金池總督府很缺人,要修路、要建廠、要建官舍、要開礦、要修建碼頭,金池總督府缺人缺的厲害,可惜至高無上、無所不能的皇帝陛下,沒有足夠的漢人,協調給金池總督府了。
總督府的頭頭腦腦之所以齊聚碼頭,一方麵迎接總督夫人和孩子,一方麵是為了分配這一船的力役。
兩千力役的一半是倭奴,還有四分之一是南洋夷人,剩下四分之一是黑番,紅毛番們沒有足夠的白銀交易貨物,但他們有足夠的黑番奴。
所有的黑番,在馬六甲城進行了閹割,紅毛番提供的黑番奴隸,都是不會閹割的,紅毛番的理由是害怕傷口的感染,帶來不必要的損失,但大明的敲豬技術非常成熟。

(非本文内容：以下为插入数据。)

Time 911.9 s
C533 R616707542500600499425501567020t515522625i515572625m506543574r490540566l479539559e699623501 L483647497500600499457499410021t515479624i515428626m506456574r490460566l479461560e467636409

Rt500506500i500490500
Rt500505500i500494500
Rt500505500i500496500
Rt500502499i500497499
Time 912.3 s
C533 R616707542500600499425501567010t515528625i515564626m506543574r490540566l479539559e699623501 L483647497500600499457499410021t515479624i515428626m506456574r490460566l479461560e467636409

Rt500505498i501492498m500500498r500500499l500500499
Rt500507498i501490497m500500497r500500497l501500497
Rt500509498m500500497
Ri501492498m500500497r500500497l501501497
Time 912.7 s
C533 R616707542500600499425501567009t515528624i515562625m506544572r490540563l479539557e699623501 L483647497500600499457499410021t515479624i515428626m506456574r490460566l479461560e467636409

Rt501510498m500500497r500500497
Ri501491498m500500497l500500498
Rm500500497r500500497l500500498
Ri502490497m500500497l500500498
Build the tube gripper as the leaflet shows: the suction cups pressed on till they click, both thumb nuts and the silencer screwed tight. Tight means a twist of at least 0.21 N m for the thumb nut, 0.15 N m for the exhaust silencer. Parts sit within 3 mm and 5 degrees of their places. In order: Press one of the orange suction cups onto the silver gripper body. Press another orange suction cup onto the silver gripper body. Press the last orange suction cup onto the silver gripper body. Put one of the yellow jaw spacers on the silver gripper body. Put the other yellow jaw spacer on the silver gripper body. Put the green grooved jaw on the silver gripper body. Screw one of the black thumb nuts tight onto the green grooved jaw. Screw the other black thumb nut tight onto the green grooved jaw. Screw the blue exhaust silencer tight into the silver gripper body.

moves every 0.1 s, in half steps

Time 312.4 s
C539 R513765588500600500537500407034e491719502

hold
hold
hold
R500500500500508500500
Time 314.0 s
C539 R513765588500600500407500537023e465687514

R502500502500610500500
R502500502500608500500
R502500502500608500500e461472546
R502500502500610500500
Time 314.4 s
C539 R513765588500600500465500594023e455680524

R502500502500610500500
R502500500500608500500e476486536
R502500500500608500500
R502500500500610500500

羅莉安坐上了前往總督府的馬車,他看著窗外各色各樣的商鋪,肉肆、胭脂水粉、成衣鋪、絲綢行、米麵、布、文房四寶、茶、鐵器、藥局、驛傳、陶土、棺木、皮革、故舊、醬料等等,讓羅莉安目不暇接。
這條路叫大明街,呂宋總督府、舊港總督府的每一座漢鄉鎮都有一條大明街。
“我還以為要到金池總督府吃苦,沒想到這裡什麼都有。”羅莉安有些驚訝的說道,金池總督府滿打滿算就四萬多人,居然有如此琳琅滿目的商行,實在是讓羅莉安驚駭無比。
羅莉安甚至看到了一條街,全都是青樓。
青樓那條街靠近軍營和工廠區,也就是有錢而且有能力消費的那個地方,她們的樓房非常的漂亮,窗台上還有各種花卉進行裝飾,顯然年輕貌美的姑娘們,在老鴇的帶領下,將屋裡屋外打掃的極其乾淨等待客人。